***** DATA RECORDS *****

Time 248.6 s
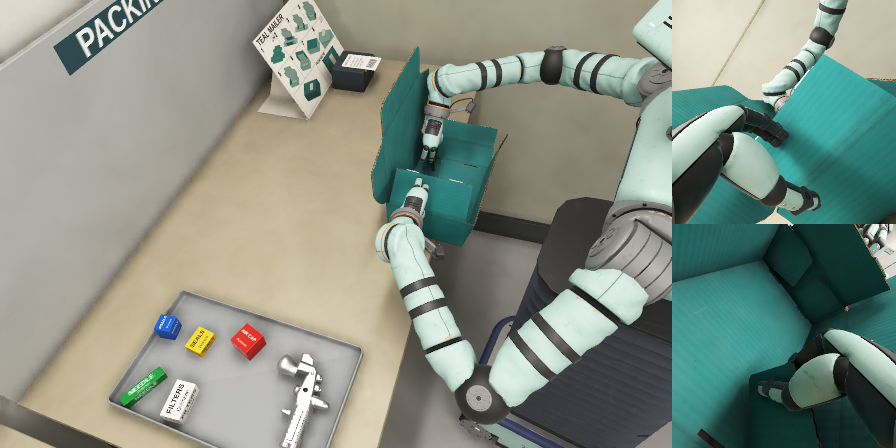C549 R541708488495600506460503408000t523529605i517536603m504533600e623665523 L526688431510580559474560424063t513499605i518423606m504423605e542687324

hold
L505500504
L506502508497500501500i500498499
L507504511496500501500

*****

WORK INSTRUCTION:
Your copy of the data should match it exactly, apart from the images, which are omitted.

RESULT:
Time 248.6 s
C549 R541708488495600506460503408000t523529605i517536603m504533600e623665523 L526688431510580559474560424063t513499605i518423606m504423605e542687324

hold
L505500504
L506502508497500501500i500498499
L507504511496500501500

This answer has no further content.